NEWBERRY, S.C. — The Newberry community is coming together to support one of their own.
Local resident Meg Muir has been working on her recovery after having a stroke.
"You never really think that anything like that happens," said Joy Sheppard. "But it happens here."
Joy Sheppard is talking about what happened after her friend suffered a stroke in her Newberry home in May.
Sheppard, and her two friends, Tina Graham and Kristi Palmer, knew they wanted to help.
"My immediate concern was, we've got to get some money for her so that she's not worried about paying her bills and she can focus on getting better," Palmer said.
The three women set up an online fundraiser and got to work planning an event to raise even more money for Muir.
They asked local businesses and vendors to contribute donations and gifts for a silent auction. In just three days, they had more than 80 items for their event.
"Things just kept coming in to be auctioned off," Sheppard said. "They kept running out of spaces to put everything.”
"People that didn't even know Meg ended up there and bidding on things," Graham said.
Two days after the auction, the three women told Muir the total amount they’d raised for her: $11,000.
"She immediately started crying and, you know, it was, it was a crying moment," Graham said. "I mean, it was for me to I teared up, because it was awesome.”
Now, two months later, they say community members are still thinking of Muir.
"Meg calls me and she says, 'so this guy came to fix my air conditioning, and when he was there fixing it, he looked at me and he says, are you the Meg?'" Graham said. "And she kind of looked at him and he says, 'well, they had the silent auction for you. I bid on some of that stuff'.”

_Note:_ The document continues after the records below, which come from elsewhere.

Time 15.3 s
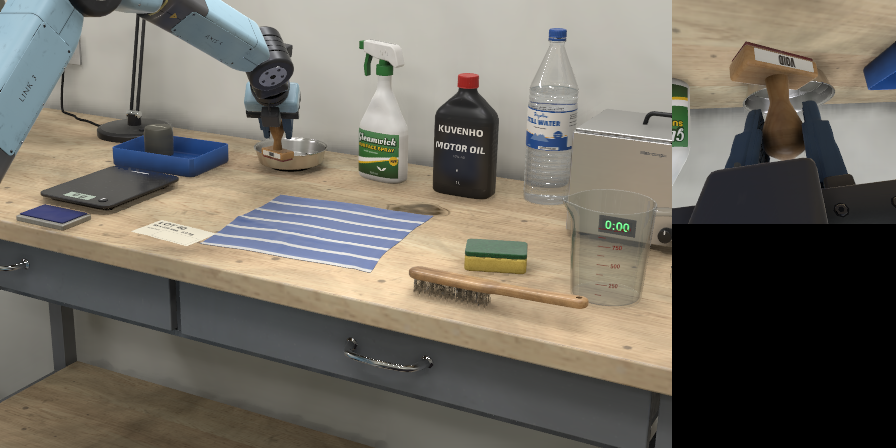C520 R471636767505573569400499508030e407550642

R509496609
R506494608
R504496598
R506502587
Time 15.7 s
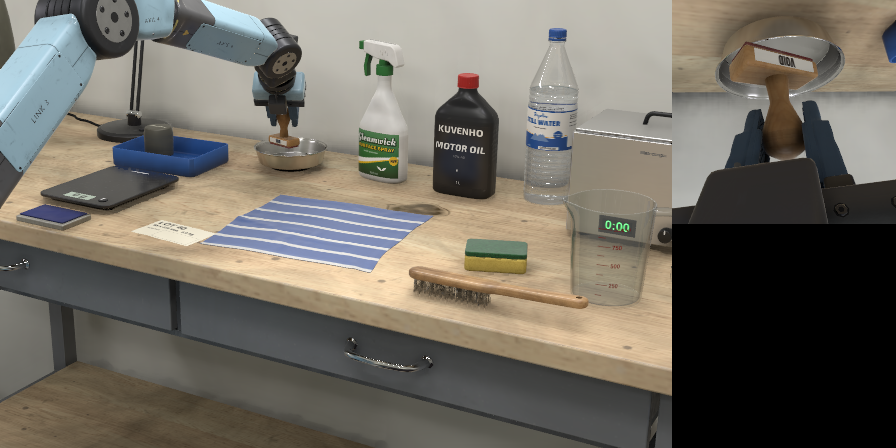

The women say the way Newberry rallied around Muir through her medical emergency and recovery is one example of how their community looks out for their own.
"When you live in this community, you really become a family," Palmer said. "And I know that that sounds probably cliché, but it is in fact the truth."
"You feel the love and the power of this community," Sheppard said.
“I wouldn’t live anywhere else and I wouldn’t have any other friends," Graham said.
Muir is still recovering from the stroke and is now out and about in the community again. She says she’s working on handwritten thank-you cards for all who donated.